I was listening to Warren Buffet in an interview on CNBC. When asked why he did not invest in technology, he had a very interesting answer — he could not tell who would dominate technology in 10 years. It wasn’t clear if there was any such thing as a long-term competitive advantage.
I thought of a word for this – “permavantage” (permanent advantage, like permalink). Look at the past quarter-century in technlogy (that may be too short a time-frame in Buffet’s world, though). The baton for technology leadership keeps shifting. IBM, Compaq, Microsoft, Cisco, Oracle, Nokia, AOL,Yahoo — everyone has seen leadership come and leadership go. Today, each of these companies faces challenge going ahead. Leave alone visibility for the next decade, many of the companies don’t have visibility for the next quarter!
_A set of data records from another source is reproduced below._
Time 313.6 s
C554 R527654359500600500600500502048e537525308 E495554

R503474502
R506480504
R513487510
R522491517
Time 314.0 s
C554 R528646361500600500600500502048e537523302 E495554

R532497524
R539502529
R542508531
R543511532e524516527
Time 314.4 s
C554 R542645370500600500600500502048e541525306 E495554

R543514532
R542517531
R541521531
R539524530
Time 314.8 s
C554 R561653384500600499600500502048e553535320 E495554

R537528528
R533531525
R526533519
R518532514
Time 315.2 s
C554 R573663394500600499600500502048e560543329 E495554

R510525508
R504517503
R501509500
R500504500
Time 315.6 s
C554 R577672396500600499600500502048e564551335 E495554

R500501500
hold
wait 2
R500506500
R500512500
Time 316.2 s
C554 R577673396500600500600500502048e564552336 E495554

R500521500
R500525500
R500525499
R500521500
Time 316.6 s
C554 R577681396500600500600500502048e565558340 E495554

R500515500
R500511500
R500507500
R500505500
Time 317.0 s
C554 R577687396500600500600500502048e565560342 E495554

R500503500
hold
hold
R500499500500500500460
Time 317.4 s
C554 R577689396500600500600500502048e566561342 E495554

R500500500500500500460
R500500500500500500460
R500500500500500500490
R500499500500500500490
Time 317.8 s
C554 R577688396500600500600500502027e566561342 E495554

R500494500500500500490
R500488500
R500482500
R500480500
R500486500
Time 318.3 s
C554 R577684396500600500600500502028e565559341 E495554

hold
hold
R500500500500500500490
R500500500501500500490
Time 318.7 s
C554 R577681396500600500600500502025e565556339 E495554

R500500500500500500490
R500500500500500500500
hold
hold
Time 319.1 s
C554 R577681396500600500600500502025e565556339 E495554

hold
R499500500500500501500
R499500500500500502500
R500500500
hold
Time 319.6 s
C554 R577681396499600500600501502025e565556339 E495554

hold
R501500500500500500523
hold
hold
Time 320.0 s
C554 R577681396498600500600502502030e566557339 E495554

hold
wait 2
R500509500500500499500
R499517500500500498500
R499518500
So, is there such a thing as a permavantage? I think there is, and that comes from owning a platform. Microsoft has succeded in doing that with Windows and Office, though I think it will be hard pressed to maintain that with the next set of PC buyers for whom cost considerations will be of paramount importance. Intel owns the CPU platform, but as the ground shifts to a graphics-intensive world, it too is being threatened by Nvidia. Nokia now has to worry about companies like Samsung because it never really built a platform in cellphones. Brand yes, but not a platform. In fact, all the technology leaders have great brand, but to build a sustainable advantage, what is going to be needed is platform leadership.
That’s what we will need to accomplish in Emergic. We have to think of Emergic as a platform for the technology needs of the world’s emerging markets. Building one or two products may be easy, but building a platform is going to be our greatest challenge. To succeed means getting a hundred things right, and not a single one wrong. Only one company in the past quarter century has managed to come close — Microsoft.
The basic vision of Emergic can be summarised in 3 sentences:
– a computer on every desktop and in every home – for no more than USD 100
– all the software needed for USD 5 per person month
– combine the bottom of the (enterprise) pyramid into emergent networks (where the whole is smarter than the sum of the parts)
Emergic will definitely need to build a brand on the marketing front, and a platform on the technology front. There is an opportunity in the world today — as companies look inward and focus on how to survive the downturn, we need to think disruptively and innovatively to build out Emergic as the Next Technology Platform, covering Computing, Software, Communications and Business Processes.